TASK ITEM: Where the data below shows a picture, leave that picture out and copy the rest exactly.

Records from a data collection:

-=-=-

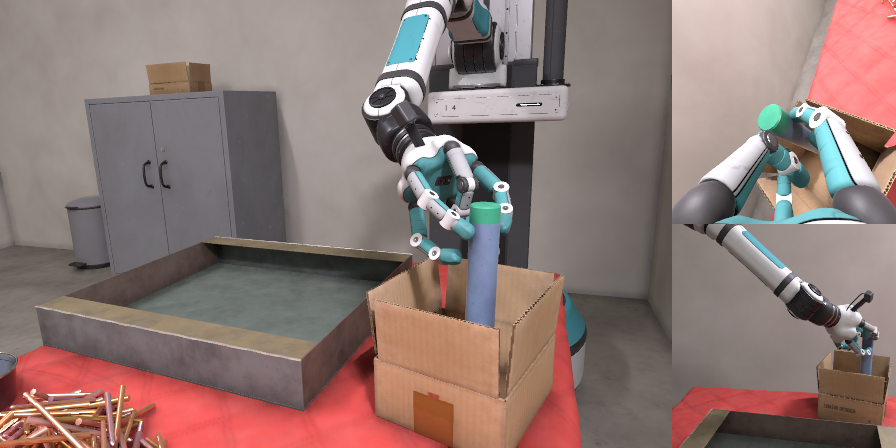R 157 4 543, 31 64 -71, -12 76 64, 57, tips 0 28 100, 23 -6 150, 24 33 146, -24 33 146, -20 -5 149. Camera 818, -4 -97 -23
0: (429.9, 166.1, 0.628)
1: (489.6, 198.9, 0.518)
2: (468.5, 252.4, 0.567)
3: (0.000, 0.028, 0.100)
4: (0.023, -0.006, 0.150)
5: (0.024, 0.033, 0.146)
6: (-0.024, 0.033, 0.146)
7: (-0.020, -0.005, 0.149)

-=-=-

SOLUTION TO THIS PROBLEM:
R 157 4 543, 31 64 -71, -12 76 64, 57, tips 0 28 100, 23 -6 150, 24 33 146, -24 33 146, -20 -5 149. Camera 818, -4 -97 -23
0: (429.9, 166.1, 0.628)
1: (489.6, 198.9, 0.518)
2: (468.5, 252.4, 0.567)
3: (0.000, 0.028, 0.100)
4: (0.023, -0.006, 0.150)
5: (0.024, 0.033, 0.146)
6: (-0.024, 0.033, 0.146)
7: (-0.020, -0.005, 0.149)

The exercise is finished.